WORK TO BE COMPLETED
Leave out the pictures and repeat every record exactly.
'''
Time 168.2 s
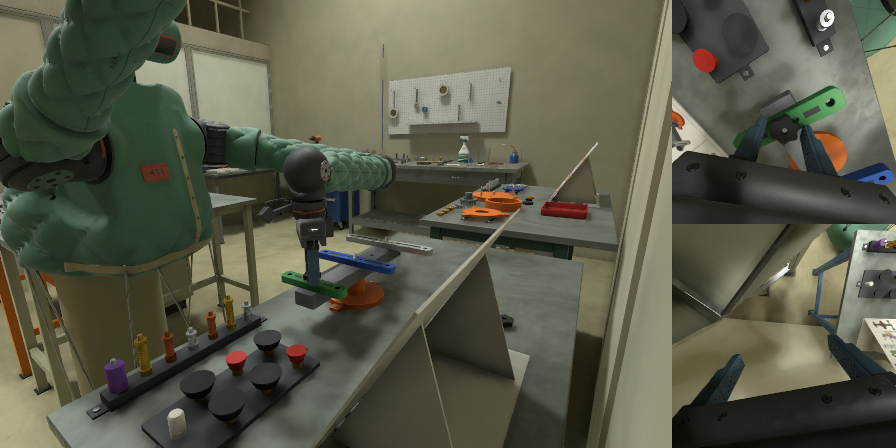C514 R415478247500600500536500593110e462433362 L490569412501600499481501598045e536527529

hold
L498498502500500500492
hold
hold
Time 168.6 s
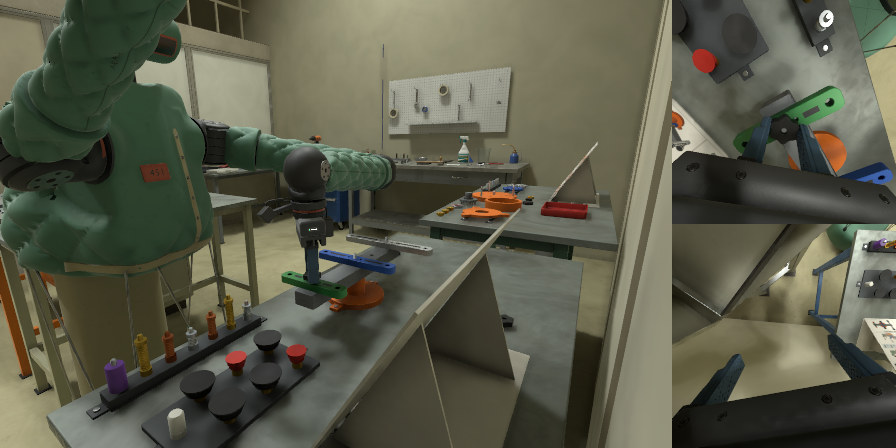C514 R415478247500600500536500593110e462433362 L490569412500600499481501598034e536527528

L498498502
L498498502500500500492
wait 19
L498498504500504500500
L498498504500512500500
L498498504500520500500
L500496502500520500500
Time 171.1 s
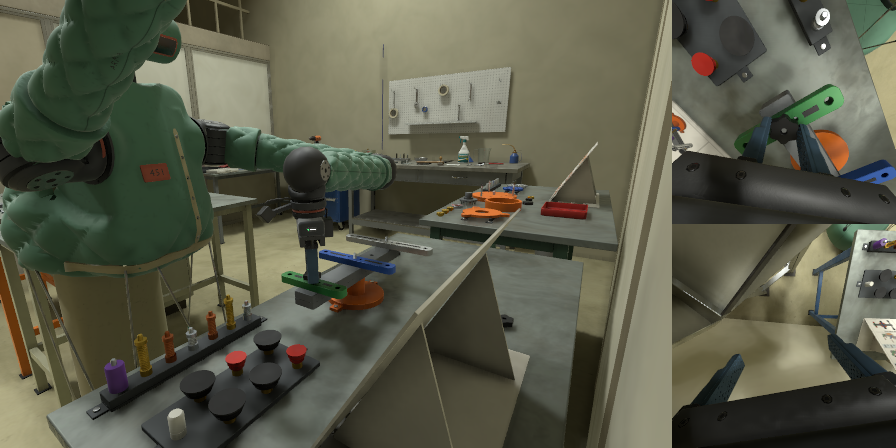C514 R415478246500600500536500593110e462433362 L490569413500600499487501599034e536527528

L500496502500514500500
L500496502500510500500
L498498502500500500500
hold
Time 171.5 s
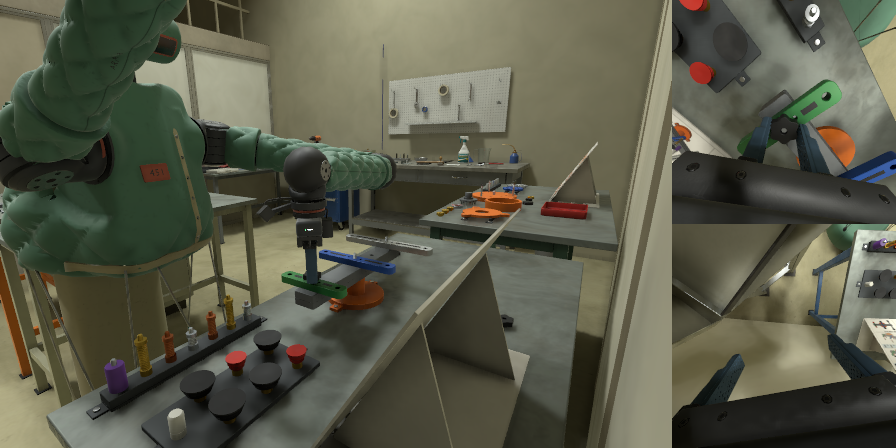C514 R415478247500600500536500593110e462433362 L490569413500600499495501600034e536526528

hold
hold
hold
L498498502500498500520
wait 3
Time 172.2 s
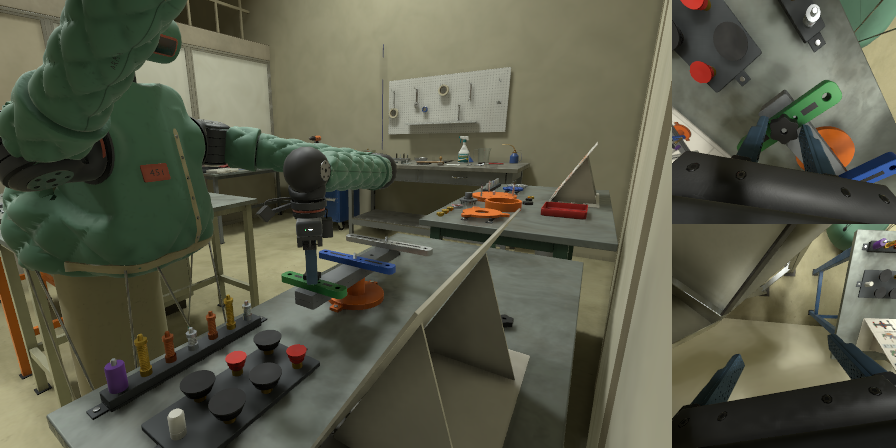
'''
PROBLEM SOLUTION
Time 168.2 s
C514 R415478247500600500536500593110e462433362 L490569412501600499481501598045e536527529

hold
L498498502500500500492
hold
hold
Time 168.6 s
C514 R415478247500600500536500593110e462433362 L490569412500600499481501598034e536527528

L498498502
L498498502500500500492
wait 19
L498498504500504500500
L498498504500512500500
L498498504500520500500
L500496502500520500500
Time 171.1 s
C514 R415478246500600500536500593110e462433362 L490569413500600499487501599034e536527528

L500496502500514500500
L500496502500510500500
L498498502500500500500
hold
Time 171.5 s
C514 R415478247500600500536500593110e462433362 L490569413500600499495501600034e536526528

hold
hold
hold
L498498502500498500520
wait 3
Time 172.2 s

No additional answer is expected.